With the government shutdown having ended after more than two weeks of nonstop finger-pointing from both sides of the aisle in DC, let us not forget those who have served this country for ideals they believe in — and the effect that this mess made on their livelihoods in such a short amount of time.
And of course it could all happen again in January, when the deal reached by the president and Congress expires.
During the shutdown, a majority of our veterans within Queens and the rest of the city as well as nationwide feared they would not have received their much-needed benefits such as Veterans Affairs disability compensation, education assistance and the medical services of the VA centers throughout the city and country, just to name a few of the services offered to help sustain their unique living conditions.
As the shutdown continued, vital VA employees including veterans worried about being sent home without pay or having to work on an “I owe you” from the government.

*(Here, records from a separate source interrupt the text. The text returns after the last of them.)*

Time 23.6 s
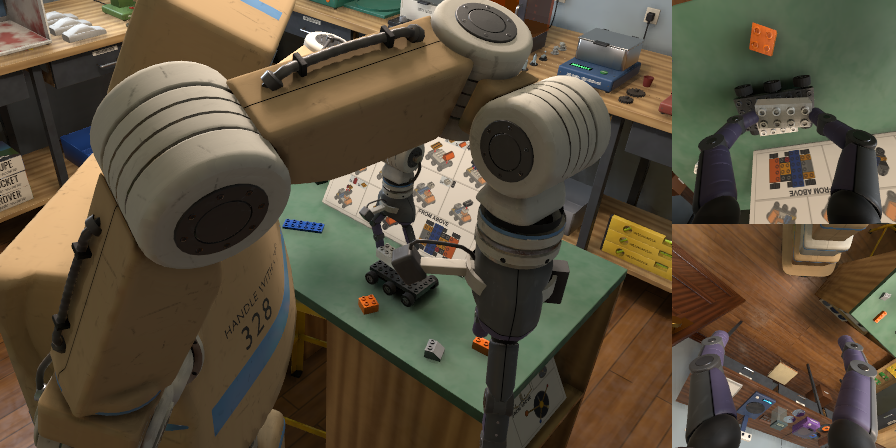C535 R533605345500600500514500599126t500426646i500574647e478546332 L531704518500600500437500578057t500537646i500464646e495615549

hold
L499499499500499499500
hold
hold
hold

With less than 100 percent manpower the VA would not have been able to operate at full capacity, and it’s already struggling to medically service our veteran population on an efficient and timely basis — especially since we are currently moving into the 12th year of operations in Afghanistan. There is an increasing and constant flow of veterans coming home from this conflict. Also, let us not forget our warriors who fought in the Persian Gulf, Vietnam, Korea and World War II, who also patronize these facilities.
Furthermore, most of our veterans who utilize these medical facilities have suffered various physical and mental injuries as a result of military service and cannot find work — or can’t even get out of bed — because of these debilitating injuries would not have received their vital compensation checks if the shutdown went on. The lack of these checks that help these veterans survive could have potentially left them stranded without a roof over their heads or food on the table for themselves and the families they support.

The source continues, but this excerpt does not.